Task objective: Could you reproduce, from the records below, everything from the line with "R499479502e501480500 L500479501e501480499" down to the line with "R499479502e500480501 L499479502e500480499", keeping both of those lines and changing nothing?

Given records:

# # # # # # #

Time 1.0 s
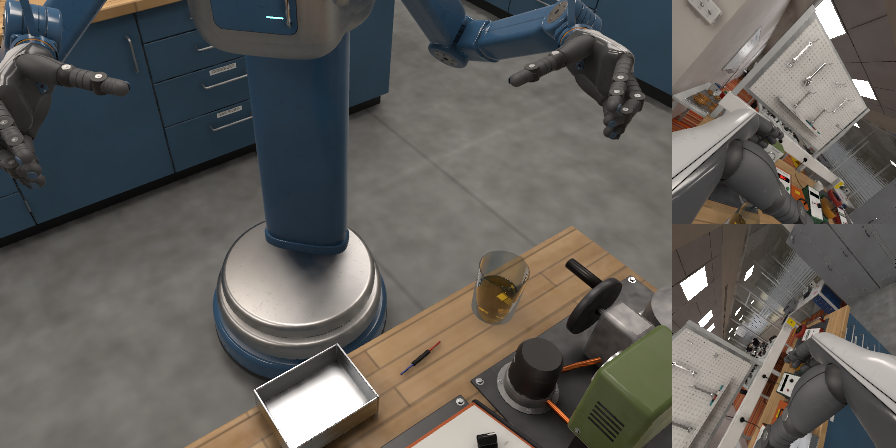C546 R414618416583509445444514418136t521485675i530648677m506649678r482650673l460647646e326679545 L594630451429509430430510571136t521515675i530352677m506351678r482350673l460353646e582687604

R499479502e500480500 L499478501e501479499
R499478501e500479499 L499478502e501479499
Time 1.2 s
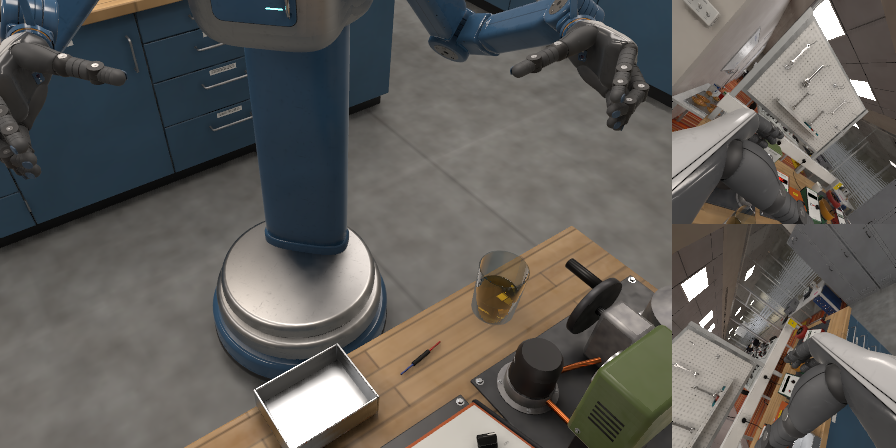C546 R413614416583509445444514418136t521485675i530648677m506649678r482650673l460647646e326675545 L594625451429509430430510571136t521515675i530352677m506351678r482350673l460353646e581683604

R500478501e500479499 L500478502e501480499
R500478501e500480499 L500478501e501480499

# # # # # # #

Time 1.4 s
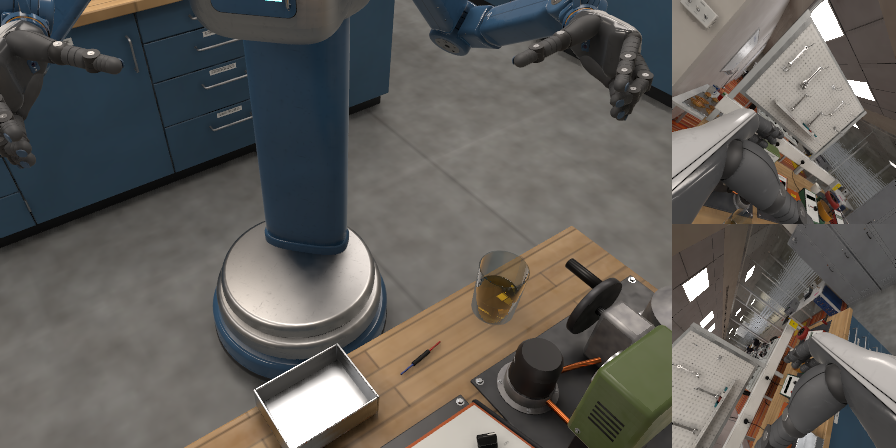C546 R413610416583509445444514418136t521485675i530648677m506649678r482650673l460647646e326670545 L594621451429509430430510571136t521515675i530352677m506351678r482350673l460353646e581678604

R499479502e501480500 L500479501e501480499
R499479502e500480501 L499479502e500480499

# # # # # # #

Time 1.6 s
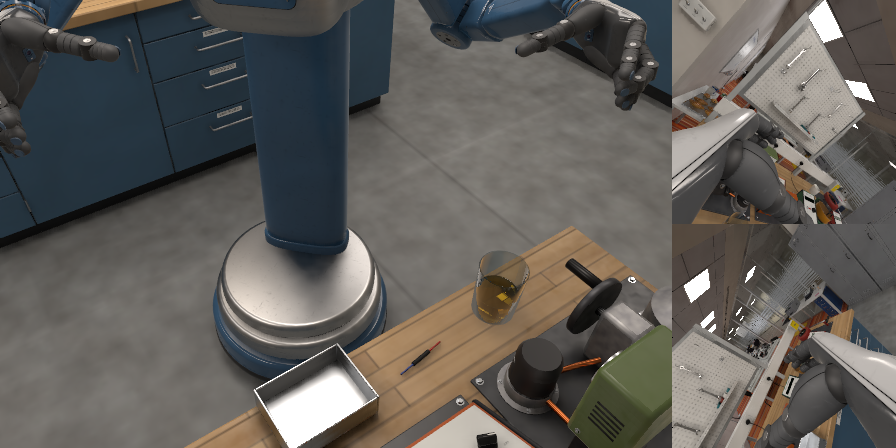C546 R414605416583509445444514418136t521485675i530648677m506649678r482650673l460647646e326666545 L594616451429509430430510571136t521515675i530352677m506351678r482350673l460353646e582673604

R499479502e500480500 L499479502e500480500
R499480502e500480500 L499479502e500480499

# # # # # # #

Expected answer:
R499479502e501480500 L500479501e501480499
R499479502e500480501 L499479502e500480499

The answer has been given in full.